Henry was small and dark, maybe in his early twenties, with brown hair that stuck up in a duck’s tail over his forehead and twinkling brown eyes.

“Henry, this is Lucy.”

Henry grinned at Lucy and stuck out his hand. She shook it, conscious of her filth-encrusted fingers. “Leo told me about you,” he said. “He said you seemed okay.”

“I am.”

“Hmm.” He ran his eyes over her in a not entirely clinical way.

“You don’t look like a doctor,” Lucy said, trying to cover her embarrassment.

“Oh, I’m not a doctor, but I do my best.”

She felt vaguely unsettled.

He checked out the rest of their containers. “Looks like bean soup tomorrow. We’ll have to soak them first.”

Grammalie Rose grunted. “I’ve been making bean soup since your father was your age. Let tomorrow take care of itself.” Henry made a face and skipped backward to avoid a slap. “First things first,” the old woman said in a louder voice. “Take the onions and the carrots, malpa.

Henry staggered off, bowed under the weight of two tubs, and Grammalie Rose showed Lucy where a large bowl of tepid water was. Next to it was another slimy block of soap, this one off-white and shapeless. “Wash well, wilcze,” the old woman said, sinking down on a bench. Even though her eyes had closed as if she were resting, Lucy still felt them on her back.

She rolled her sleeves up above her elbows and scrubbed her hands with the soap. It smelled of industrial strength solvent and lard. Her fingers tingled now as if they’d been sprayed with an acid solution, and the bandaged wound across her palm stung. She also took the opportunity to wash her arms and the back of her neck, too, so although she smelled of paint stripper, she felt a little cleaner.

There were six skinned dead things on the table that needed their innards removed, and she was pretty sure that was next on the list of chores. Whoever had skinned them had left their little white tails attached. “Letting us know they are not cats,” Grammalie Rose said, touching a cotton ball tuft.

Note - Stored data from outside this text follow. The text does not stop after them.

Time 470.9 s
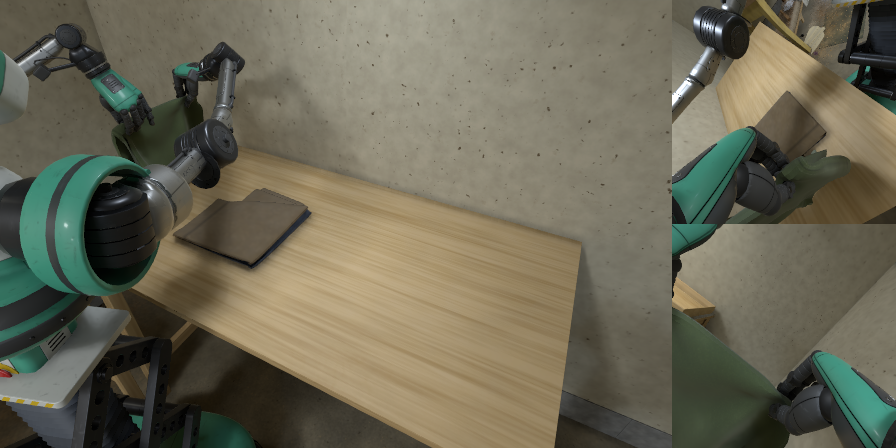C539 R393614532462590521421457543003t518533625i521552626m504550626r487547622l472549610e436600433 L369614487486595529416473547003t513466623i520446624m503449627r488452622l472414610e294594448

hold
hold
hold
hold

“Do you hunt cats often?” Lucy asked. Meat was meat, but cats were carnivores and never tasted good. Most carnivores didn’t. She’d caught a weasel in a snare once and boiled it up, and the meat had been stringy, gamey, and really tough.

“Not often, but when the hunters bring them, they remove the fur and the tails so we can pretend it is something else.”

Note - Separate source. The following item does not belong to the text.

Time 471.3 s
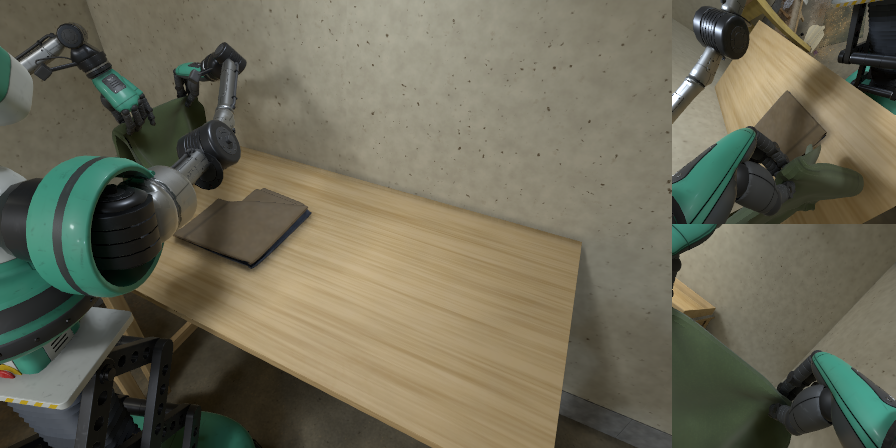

Looking away from the sad little carcasses, Lucy’s attention was captured by a hooded, cloaked figure that approached the table and carefully picked up the tub Lucy had used to wash her hands. The water was almost black with grime and bits of insect wings floated in it. His hands were gloved.

“Good,” said Grammalie Rose. “Sammy, please bring us some fresh water if you can.”

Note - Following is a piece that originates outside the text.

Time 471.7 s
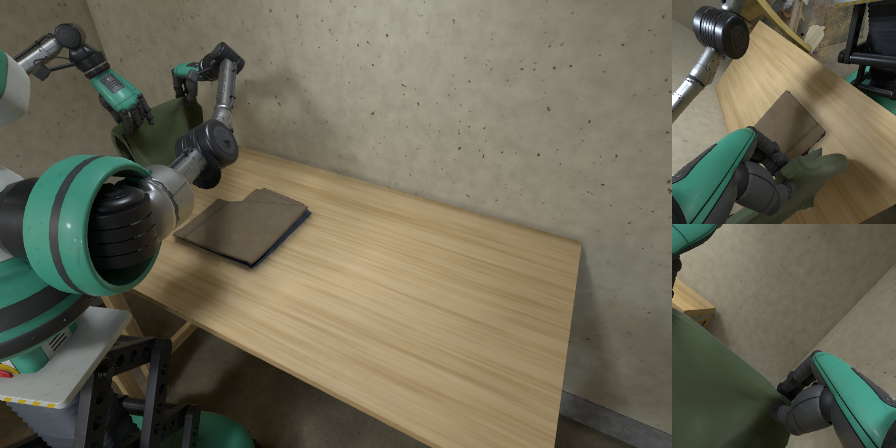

The man nodded. His hood slipped back a little and Lucy gasped. His features were covered completely by a mask. It was smooth and beautifully ornate, painted a luminescent white with gold filigree and flourishes around the cutout ovals where the eyes should be. His own eyes burned red behind the mask. A bow-shaped mouth was molded half-open and colored with more of the gold paint. The skin of his neck where the mask ended and his cloak gaped was blackened and cracked, as if it had been charred in a terrible fire.

Lucy stepped backward. Her heart was hammering in her chest, and she was unaware that her arm had knocked over a bowl and sent garlic and beets spilling onto the ground. He was a S’an. He was infected. A walking time bomb.